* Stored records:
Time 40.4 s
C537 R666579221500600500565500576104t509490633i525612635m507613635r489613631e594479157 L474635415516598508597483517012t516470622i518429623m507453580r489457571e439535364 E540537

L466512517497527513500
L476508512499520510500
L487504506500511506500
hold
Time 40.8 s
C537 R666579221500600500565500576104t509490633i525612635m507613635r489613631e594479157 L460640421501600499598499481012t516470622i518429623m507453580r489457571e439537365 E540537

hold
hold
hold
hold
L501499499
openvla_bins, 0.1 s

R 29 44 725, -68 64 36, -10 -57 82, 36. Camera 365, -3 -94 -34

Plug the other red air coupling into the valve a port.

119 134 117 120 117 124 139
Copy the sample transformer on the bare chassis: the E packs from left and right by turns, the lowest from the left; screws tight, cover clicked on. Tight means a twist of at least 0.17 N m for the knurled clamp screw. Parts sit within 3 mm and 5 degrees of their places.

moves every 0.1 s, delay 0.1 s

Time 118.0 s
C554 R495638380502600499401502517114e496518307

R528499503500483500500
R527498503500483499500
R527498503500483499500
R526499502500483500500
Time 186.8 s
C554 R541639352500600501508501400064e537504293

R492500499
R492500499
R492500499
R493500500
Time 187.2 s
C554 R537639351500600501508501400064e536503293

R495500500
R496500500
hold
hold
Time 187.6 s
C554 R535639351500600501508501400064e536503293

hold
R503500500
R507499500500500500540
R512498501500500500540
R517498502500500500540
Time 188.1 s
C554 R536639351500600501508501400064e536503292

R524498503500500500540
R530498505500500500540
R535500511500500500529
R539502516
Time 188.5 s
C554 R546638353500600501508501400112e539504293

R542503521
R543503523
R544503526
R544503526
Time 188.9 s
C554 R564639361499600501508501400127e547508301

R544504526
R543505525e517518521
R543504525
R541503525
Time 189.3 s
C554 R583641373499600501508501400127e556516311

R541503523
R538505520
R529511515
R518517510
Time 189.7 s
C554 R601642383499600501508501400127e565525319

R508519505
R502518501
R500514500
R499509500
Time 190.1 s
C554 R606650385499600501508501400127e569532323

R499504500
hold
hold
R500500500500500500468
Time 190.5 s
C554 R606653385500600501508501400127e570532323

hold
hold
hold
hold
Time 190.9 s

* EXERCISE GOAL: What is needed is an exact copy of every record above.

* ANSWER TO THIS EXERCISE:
Time 40.4 s
C537 R666579221500600500565500576104t509490633i525612635m507613635r489613631e594479157 L474635415516598508597483517012t516470622i518429623m507453580r489457571e439535364 E540537

L466512517497527513500
L476508512499520510500
L487504506500511506500
hold
Time 40.8 s
C537 R666579221500600500565500576104t509490633i525612635m507613635r489613631e594479157 L460640421501600499598499481012t516470622i518429623m507453580r489457571e439537365 E540537

hold
hold
hold
hold
L501499499
openvla_bins, 0.1 s

R 29 44 725, -68 64 36, -10 -57 82, 36. Camera 365, -3 -94 -34

Plug the other red air coupling into the valve a port.

119 134 117 120 117 124 139
Copy the sample transformer on the bare chassis: the E packs from left and right by turns, the lowest from the left; screws tight, cover clicked on. Tight means a twist of at least 0.17 N m for the knurled clamp screw. Parts sit within 3 mm and 5 degrees of their places.

moves every 0.1 s, delay 0.1 s

Time 118.0 s
C554 R495638380502600499401502517114e496518307

R528499503500483500500
R527498503500483499500
R527498503500483499500
R526499502500483500500
Time 186.8 s
C554 R541639352500600501508501400064e537504293

R492500499
R492500499
R492500499
R493500500
Time 187.2 s
C554 R537639351500600501508501400064e536503293

R495500500
R496500500
hold
hold
Time 187.6 s
C554 R535639351500600501508501400064e536503293

hold
R503500500
R507499500500500500540
R512498501500500500540
R517498502500500500540
Time 188.1 s
C554 R536639351500600501508501400064e536503292

R524498503500500500540
R530498505500500500540
R535500511500500500529
R539502516
Time 188.5 s
C554 R546638353500600501508501400112e539504293

R542503521
R543503523
R544503526
R544503526
Time 188.9 s
C554 R564639361499600501508501400127e547508301

R544504526
R543505525e517518521
R543504525
R541503525
Time 189.3 s
C554 R583641373499600501508501400127e556516311

R541503523
R538505520
R529511515
R518517510
Time 189.7 s
C554 R601642383499600501508501400127e565525319

R508519505
R502518501
R500514500
R499509500
Time 190.1 s
C554 R606650385499600501508501400127e569532323

R499504500
hold
hold
R500500500500500500468
Time 190.5 s
C554 R606653385500600501508501400127e570532323

hold
hold
hold
hold
Time 190.9 s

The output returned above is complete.